Climate parameters required : rainfall amount and duration, solar radiation, maximum and minimum air temperatures, dew point temperatures. If actual measured data is not available the model uses CLIGEN to generate climate data.

Upland Input: Surface and subsurface runoff.

Interception: Vegetation canopy and litter layer interception.

• Interception computed using modified form of Thomas & Beasley (1986) equation. Variables that determine interception amount are: LAI, canopy storage capacity, and rainfall amount.
• Precipitation falling through the canopy is available for litter interception. Litter interception is a function of litter storage capacity and litter layer depth.

Evaporation and transpiration:

• Evapotranspiration is computed in two stages. Intercepted water on the vegetation canopy evaporates first. Transpiration proceeds after all intercepted water is lost.
• Potential evapotranspiration is computed using a modified form of the Penman-Monteith equation (Running & Coughlan, 1988).
• Transpiration losses are controlled by stomatal resistance.
• Radiation that reaches the mineral soil surface drives the soil surface evaporation. Soil evaporation is computed in two stages following Gardner & Hillel (1962).
• The extinction of radiation through the vegetative canopy is computed using Beer-Lambert Law.
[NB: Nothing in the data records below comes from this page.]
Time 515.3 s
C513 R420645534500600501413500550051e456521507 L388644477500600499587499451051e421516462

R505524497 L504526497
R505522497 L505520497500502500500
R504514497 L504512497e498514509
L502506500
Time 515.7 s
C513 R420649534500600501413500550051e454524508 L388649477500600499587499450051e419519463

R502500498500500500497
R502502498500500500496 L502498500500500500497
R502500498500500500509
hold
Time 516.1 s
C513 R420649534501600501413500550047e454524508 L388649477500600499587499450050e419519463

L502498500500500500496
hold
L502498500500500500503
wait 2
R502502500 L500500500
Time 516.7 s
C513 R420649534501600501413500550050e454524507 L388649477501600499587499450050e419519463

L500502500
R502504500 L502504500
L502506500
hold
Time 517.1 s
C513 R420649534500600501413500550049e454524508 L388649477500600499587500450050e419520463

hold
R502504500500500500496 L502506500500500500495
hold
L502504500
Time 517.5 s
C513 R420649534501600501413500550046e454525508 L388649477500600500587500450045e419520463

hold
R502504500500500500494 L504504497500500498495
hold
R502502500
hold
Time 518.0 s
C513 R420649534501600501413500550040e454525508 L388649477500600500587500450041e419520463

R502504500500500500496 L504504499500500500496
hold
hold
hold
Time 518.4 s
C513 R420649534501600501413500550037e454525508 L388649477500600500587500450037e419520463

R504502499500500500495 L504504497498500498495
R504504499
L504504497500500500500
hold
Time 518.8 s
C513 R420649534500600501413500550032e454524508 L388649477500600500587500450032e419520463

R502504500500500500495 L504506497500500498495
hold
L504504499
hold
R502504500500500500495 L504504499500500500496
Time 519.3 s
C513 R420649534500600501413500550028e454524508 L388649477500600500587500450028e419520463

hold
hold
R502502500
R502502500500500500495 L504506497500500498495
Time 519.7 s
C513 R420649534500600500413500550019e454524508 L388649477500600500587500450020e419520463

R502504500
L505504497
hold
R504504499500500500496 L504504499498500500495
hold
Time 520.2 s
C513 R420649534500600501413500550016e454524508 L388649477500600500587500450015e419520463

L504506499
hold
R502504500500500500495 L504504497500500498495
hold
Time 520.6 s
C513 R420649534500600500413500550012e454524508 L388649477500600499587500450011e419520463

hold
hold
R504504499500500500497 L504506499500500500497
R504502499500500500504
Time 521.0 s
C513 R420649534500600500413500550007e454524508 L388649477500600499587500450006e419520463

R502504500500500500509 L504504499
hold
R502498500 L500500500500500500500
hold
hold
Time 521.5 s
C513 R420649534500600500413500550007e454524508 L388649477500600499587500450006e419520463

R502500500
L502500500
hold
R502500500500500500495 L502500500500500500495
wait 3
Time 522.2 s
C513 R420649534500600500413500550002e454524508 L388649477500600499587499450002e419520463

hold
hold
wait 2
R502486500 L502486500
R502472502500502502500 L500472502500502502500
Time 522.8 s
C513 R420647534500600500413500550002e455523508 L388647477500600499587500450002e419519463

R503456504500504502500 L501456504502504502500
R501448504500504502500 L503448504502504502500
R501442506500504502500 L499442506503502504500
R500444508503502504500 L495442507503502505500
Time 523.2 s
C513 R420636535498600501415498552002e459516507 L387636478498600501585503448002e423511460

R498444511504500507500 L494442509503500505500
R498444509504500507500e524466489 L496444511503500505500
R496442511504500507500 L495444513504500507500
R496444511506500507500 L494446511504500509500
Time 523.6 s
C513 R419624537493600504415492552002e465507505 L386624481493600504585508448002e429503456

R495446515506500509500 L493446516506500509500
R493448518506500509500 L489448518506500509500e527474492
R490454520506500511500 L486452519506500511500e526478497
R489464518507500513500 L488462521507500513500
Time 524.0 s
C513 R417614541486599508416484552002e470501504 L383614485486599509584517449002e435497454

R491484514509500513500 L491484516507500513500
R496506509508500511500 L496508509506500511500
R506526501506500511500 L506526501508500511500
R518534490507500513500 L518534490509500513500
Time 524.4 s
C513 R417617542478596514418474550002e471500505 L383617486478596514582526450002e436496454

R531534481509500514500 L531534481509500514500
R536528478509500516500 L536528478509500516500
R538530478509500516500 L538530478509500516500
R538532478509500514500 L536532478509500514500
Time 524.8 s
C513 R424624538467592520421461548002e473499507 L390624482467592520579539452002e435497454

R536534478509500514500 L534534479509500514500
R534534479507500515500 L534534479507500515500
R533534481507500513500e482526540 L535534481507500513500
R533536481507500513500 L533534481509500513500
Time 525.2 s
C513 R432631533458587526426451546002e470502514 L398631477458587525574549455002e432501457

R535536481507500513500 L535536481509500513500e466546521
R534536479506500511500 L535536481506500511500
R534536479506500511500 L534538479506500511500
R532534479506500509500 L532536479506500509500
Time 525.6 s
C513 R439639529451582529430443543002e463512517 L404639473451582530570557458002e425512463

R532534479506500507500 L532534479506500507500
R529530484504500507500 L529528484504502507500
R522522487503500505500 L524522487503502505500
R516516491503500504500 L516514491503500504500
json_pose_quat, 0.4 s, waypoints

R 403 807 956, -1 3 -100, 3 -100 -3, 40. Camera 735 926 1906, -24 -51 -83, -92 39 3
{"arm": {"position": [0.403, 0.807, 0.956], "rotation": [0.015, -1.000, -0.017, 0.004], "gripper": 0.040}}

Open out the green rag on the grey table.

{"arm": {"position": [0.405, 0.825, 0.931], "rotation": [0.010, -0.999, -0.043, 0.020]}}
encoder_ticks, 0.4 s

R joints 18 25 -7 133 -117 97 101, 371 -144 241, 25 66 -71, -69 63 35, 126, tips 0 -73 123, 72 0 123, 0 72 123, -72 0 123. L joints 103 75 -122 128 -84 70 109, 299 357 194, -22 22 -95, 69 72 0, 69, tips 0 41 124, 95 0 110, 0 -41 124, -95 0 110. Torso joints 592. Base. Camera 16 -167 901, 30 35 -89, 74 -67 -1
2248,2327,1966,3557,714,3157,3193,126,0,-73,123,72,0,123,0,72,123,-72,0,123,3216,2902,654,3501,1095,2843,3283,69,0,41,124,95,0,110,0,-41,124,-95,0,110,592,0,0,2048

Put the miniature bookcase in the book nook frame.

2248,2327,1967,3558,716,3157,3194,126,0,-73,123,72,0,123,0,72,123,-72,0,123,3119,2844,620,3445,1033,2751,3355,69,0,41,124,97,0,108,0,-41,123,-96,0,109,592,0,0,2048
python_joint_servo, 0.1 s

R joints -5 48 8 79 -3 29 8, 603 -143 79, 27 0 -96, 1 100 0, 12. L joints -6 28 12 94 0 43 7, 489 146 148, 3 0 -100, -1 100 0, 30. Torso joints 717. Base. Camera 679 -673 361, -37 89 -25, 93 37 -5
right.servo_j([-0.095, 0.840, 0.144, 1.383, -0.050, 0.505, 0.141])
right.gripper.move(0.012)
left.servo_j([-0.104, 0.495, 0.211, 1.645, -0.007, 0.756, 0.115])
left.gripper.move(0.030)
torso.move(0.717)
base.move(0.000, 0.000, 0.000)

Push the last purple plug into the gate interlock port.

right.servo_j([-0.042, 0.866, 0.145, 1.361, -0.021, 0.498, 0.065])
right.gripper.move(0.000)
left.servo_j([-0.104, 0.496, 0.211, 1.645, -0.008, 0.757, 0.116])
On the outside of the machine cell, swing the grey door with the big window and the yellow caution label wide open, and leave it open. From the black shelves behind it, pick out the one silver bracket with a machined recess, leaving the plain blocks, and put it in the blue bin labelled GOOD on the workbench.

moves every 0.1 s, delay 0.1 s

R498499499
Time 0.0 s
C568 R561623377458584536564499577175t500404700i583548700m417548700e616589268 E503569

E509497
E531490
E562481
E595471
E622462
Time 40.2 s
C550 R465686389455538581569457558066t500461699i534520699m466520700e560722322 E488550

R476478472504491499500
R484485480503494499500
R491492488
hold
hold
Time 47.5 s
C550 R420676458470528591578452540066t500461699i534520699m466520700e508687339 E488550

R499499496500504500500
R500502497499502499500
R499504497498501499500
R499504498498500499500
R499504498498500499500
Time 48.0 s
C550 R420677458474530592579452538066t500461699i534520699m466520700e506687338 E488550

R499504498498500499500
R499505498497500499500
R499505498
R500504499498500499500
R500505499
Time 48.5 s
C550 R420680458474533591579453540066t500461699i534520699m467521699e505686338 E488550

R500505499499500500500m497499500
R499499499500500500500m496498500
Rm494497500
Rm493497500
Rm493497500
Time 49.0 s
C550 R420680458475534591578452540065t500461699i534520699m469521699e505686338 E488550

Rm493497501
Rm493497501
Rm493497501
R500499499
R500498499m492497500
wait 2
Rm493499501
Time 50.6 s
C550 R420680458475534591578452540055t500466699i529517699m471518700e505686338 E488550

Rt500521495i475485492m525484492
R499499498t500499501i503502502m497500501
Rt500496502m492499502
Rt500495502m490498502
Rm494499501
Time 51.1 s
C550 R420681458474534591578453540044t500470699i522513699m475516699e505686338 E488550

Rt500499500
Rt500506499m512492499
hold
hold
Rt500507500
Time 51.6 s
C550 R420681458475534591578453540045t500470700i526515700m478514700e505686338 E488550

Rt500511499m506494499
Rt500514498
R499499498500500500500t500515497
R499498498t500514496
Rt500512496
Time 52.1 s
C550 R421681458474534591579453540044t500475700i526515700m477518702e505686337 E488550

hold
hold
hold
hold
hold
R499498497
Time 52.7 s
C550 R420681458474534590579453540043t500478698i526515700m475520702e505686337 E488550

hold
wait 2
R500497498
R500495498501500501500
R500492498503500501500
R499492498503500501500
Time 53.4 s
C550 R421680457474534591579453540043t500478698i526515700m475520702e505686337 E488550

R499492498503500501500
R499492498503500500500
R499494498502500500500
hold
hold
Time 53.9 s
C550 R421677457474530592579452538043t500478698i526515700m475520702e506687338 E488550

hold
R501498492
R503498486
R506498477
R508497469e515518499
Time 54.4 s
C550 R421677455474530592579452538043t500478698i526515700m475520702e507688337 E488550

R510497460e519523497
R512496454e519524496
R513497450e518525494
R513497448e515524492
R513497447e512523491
Infiltration and vertical drainage:

• Infiltration is computed using the modified form of Green-Ampt equation (Stone et al., 1994).
• Vertical drainage occurs when soil moisture exceeds the field capacity of a soil layer.
• Influence of a shallow water table on soil moisture of an overlaying soil layer is considered.
• Upward flux from the shallow water table to meet evapotranspiration losses from overlaying soil layers is simulated using the Darcy-Buckingham equation as decsribed by Skaggs (1978).

Surface runoff:

• Surface runoff forms simulated - infiltration excess, saturation excess, and return flow.
• Surface runoff entering the riparian area from upland contributing areas is routed downslope.

Subsurface flow:

• Lateral subsurface flow is assumed to occur when soil moisture exceeds the field capacity and there is sufficient hydraulic gradient to move the water.
• Lateral flow is simulated using Darcy's equation.
• Lateral subsurface flow can be released as return flow if the soil profile downslope is already saturated.